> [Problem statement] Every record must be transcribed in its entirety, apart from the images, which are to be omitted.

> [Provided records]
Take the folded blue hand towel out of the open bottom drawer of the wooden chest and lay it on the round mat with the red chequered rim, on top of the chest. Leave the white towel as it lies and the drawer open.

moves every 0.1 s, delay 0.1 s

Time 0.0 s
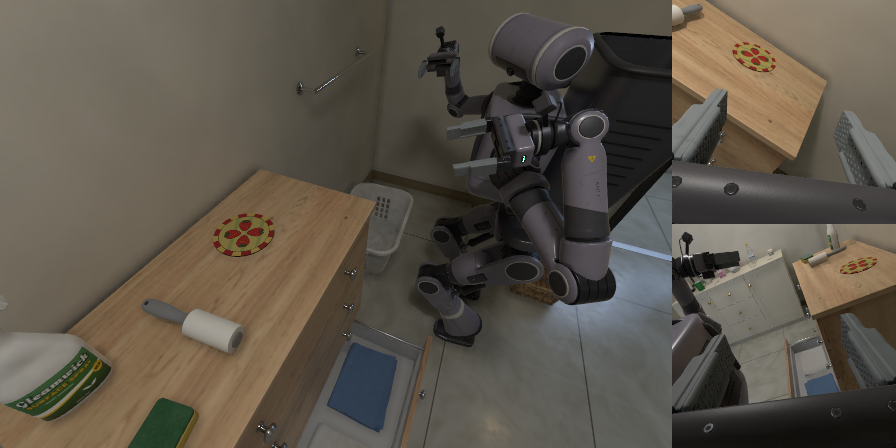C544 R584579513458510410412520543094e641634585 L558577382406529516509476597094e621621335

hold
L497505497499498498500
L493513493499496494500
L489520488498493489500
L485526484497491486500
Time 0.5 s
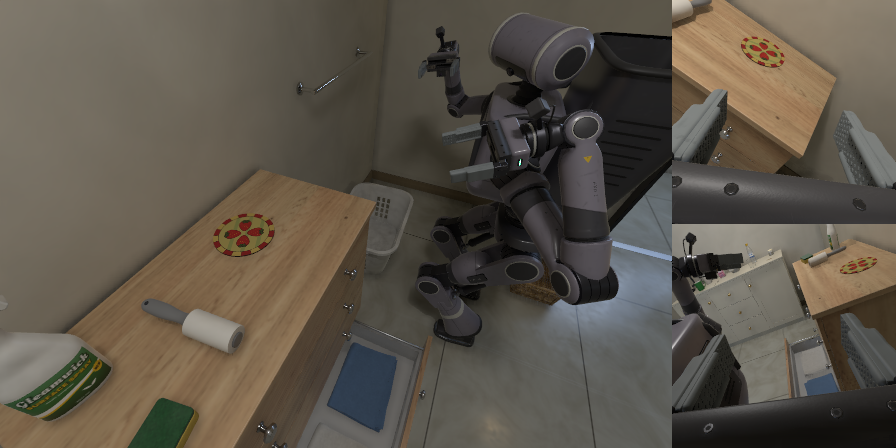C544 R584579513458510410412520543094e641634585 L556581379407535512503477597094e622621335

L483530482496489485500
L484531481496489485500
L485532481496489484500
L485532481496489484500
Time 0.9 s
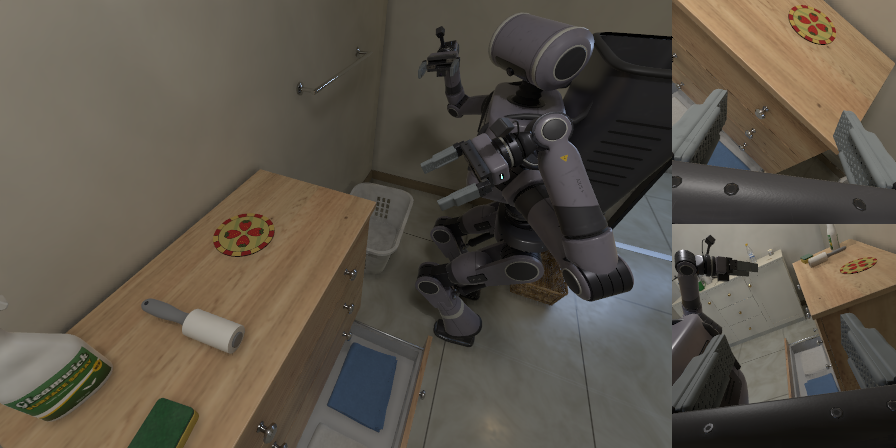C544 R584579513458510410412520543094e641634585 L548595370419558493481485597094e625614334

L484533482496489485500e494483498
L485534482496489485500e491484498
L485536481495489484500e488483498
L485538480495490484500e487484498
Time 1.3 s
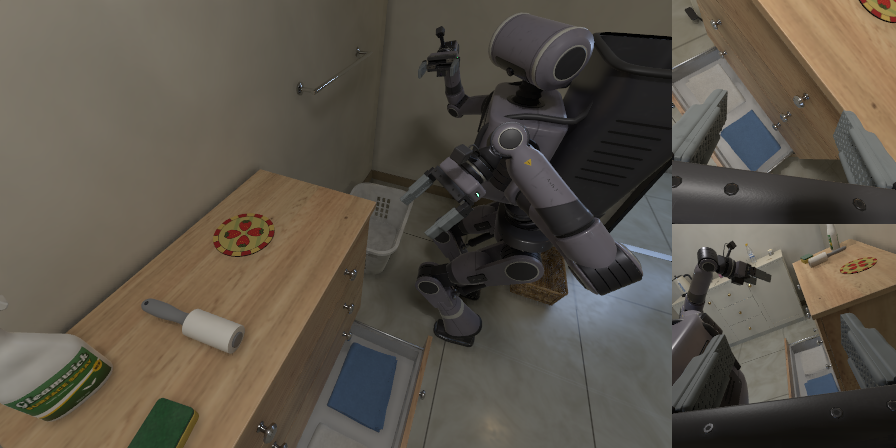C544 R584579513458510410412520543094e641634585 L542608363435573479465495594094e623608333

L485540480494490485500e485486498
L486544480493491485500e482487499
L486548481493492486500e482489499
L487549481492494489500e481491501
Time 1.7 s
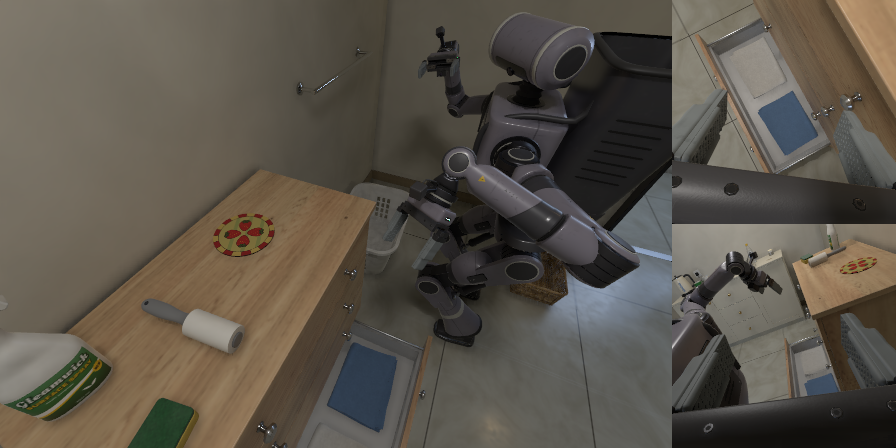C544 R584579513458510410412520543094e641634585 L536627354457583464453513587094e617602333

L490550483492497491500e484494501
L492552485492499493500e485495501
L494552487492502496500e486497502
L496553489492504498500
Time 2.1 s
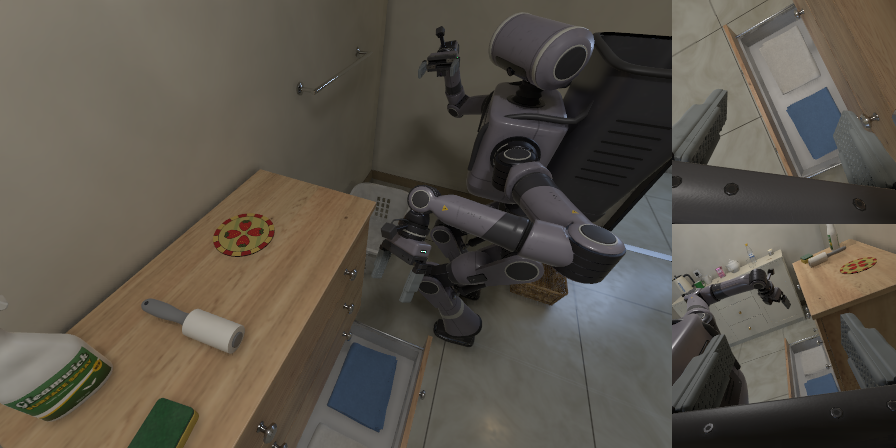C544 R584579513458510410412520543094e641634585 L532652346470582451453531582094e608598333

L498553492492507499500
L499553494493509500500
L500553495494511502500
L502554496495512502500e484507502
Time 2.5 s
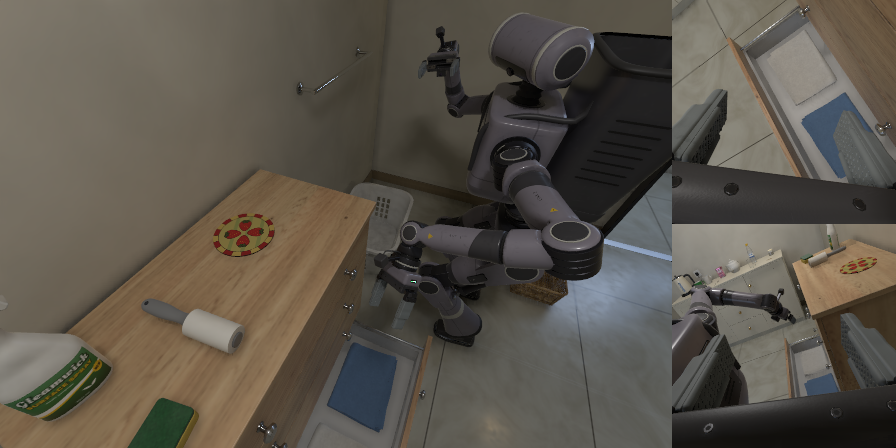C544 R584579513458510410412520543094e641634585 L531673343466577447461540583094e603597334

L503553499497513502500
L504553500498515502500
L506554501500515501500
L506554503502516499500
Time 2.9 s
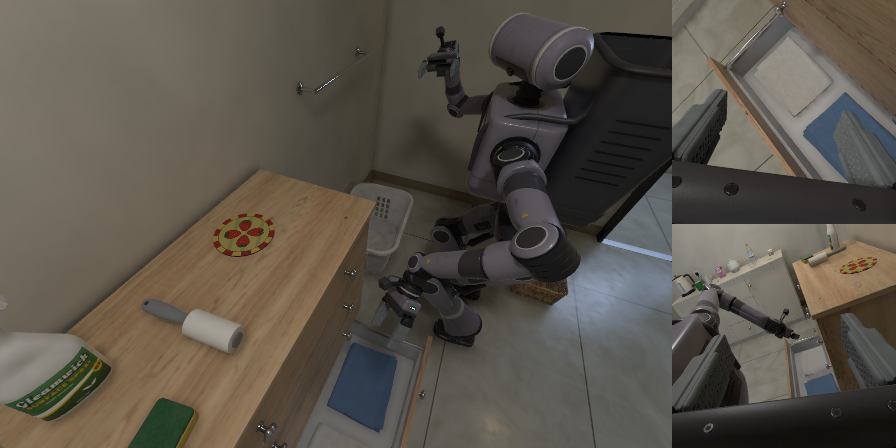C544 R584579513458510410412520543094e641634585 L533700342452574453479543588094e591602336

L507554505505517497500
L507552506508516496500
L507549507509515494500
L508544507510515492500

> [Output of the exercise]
Take the folded blue hand towel out of the open bottom drawer of the wooden chest and lay it on the round mat with the red chequered rim, on top of the chest. Leave the white towel as it lies and the drawer open.

moves every 0.1 s, delay 0.1 s

Time 0.0 s
C544 R584579513458510410412520543094e641634585 L558577382406529516509476597094e621621335

hold
L497505497499498498500
L493513493499496494500
L489520488498493489500
L485526484497491486500
Time 0.5 s
C544 R584579513458510410412520543094e641634585 L556581379407535512503477597094e622621335

L483530482496489485500
L484531481496489485500
L485532481496489484500
L485532481496489484500
Time 0.9 s
C544 R584579513458510410412520543094e641634585 L548595370419558493481485597094e625614334

L484533482496489485500e494483498
L485534482496489485500e491484498
L485536481495489484500e488483498
L485538480495490484500e487484498
Time 1.3 s
C544 R584579513458510410412520543094e641634585 L542608363435573479465495594094e623608333

L485540480494490485500e485486498
L486544480493491485500e482487499
L486548481493492486500e482489499
L487549481492494489500e481491501
Time 1.7 s
C544 R584579513458510410412520543094e641634585 L536627354457583464453513587094e617602333

L490550483492497491500e484494501
L492552485492499493500e485495501
L494552487492502496500e486497502
L496553489492504498500
Time 2.1 s
C544 R584579513458510410412520543094e641634585 L532652346470582451453531582094e608598333

L498553492492507499500
L499553494493509500500
L500553495494511502500
L502554496495512502500e484507502
Time 2.5 s
C544 R584579513458510410412520543094e641634585 L531673343466577447461540583094e603597334

L503553499497513502500
L504553500498515502500
L506554501500515501500
L506554503502516499500
Time 2.9 s
C544 R584579513458510410412520543094e641634585 L533700342452574453479543588094e591602336

L507554505505517497500
L507552506508516496500
L507549507509515494500
L508544507510515492500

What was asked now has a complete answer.